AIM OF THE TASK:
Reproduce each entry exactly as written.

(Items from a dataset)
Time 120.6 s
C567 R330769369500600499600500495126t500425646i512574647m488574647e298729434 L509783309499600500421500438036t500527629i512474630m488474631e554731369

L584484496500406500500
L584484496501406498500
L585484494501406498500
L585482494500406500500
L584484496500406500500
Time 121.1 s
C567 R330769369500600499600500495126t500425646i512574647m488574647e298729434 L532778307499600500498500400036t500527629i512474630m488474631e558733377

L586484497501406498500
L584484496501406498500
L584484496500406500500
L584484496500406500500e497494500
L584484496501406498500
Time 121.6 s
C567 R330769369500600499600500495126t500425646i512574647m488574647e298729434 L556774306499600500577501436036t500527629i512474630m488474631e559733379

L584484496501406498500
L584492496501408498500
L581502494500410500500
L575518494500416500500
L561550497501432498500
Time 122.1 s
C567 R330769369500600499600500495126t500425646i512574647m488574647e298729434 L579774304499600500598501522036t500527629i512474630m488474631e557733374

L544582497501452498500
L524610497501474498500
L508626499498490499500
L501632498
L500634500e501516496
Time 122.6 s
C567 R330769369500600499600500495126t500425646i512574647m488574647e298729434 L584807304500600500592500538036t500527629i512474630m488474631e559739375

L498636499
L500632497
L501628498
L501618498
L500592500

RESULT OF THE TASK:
Time 120.6 s
C567 R330769369500600499600500495126t500425646i512574647m488574647e298729434 L509783309499600500421500438036t500527629i512474630m488474631e554731369

L584484496500406500500
L584484496501406498500
L585484494501406498500
L585482494500406500500
L584484496500406500500
Time 121.1 s
C567 R330769369500600499600500495126t500425646i512574647m488574647e298729434 L532778307499600500498500400036t500527629i512474630m488474631e558733377

L586484497501406498500
L584484496501406498500
L584484496500406500500
L584484496500406500500e497494500
L584484496501406498500
Time 121.6 s
C567 R330769369500600499600500495126t500425646i512574647m488574647e298729434 L556774306499600500577501436036t500527629i512474630m488474631e559733379

L584484496501406498500
L584492496501408498500
L581502494500410500500
L575518494500416500500
L561550497501432498500
Time 122.1 s
C567 R330769369500600499600500495126t500425646i512574647m488574647e298729434 L579774304499600500598501522036t500527629i512474630m488474631e557733374

L544582497501452498500
L524610497501474498500
L508626499498490499500
L501632498
L500634500e501516496
Time 122.6 s
C567 R330769369500600499600500495126t500425646i512574647m488574647e298729434 L584807304500600500592500538036t500527629i512474630m488474631e559739375

L498636499
L500632497
L501628498
L501618498
L500592500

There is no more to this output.